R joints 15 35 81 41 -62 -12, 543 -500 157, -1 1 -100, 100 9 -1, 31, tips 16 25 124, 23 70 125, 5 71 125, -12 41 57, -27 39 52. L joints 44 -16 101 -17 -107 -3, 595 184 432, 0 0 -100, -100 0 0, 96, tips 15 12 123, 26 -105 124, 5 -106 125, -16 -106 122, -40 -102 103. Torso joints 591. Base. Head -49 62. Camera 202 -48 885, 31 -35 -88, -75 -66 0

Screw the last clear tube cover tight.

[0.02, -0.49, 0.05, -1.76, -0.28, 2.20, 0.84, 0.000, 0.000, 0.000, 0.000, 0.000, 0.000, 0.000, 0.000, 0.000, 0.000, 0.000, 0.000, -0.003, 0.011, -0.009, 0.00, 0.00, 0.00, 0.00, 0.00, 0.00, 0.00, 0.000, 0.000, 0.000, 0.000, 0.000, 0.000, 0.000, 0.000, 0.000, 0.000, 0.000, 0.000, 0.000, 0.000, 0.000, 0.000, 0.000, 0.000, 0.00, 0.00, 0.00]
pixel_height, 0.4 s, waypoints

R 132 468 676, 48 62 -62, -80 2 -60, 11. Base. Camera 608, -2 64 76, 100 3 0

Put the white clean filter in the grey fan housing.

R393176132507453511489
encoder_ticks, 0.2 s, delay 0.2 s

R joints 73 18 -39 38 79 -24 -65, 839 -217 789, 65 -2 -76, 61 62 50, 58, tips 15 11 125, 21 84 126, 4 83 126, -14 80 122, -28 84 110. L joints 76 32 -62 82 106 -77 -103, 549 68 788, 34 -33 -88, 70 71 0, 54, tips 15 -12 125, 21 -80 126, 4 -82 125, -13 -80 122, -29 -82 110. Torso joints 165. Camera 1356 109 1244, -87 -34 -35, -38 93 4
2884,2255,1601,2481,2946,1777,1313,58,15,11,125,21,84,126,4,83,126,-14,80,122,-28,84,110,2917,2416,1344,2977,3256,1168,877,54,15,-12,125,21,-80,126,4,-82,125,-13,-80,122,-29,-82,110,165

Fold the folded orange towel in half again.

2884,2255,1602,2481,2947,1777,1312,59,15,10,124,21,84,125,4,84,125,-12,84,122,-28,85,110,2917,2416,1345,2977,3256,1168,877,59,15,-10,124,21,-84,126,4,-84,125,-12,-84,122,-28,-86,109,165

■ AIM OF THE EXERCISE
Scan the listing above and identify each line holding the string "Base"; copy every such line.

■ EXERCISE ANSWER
R joints 15 35 81 41 -62 -12, 543 -500 157, -1 1 -100, 100 9 -1, 31, tips 16 25 124, 23 70 125, 5 71 125, -12 41 57, -27 39 52. L joints 44 -16 101 -17 -107 -3, 595 184 432, 0 0 -100, -100 0 0, 96, tips 15 12 123, 26 -105 124, 5 -106 125, -16 -106 122, -40 -102 103. Torso joints 591. Base. Head -49 62. Camera 202 -48 885, 31 -35 -88, -75 -66 0
R 132 468 676, 48 62 -62, -80 2 -60, 11. Base. Camera 608, -2 64 76, 100 3 0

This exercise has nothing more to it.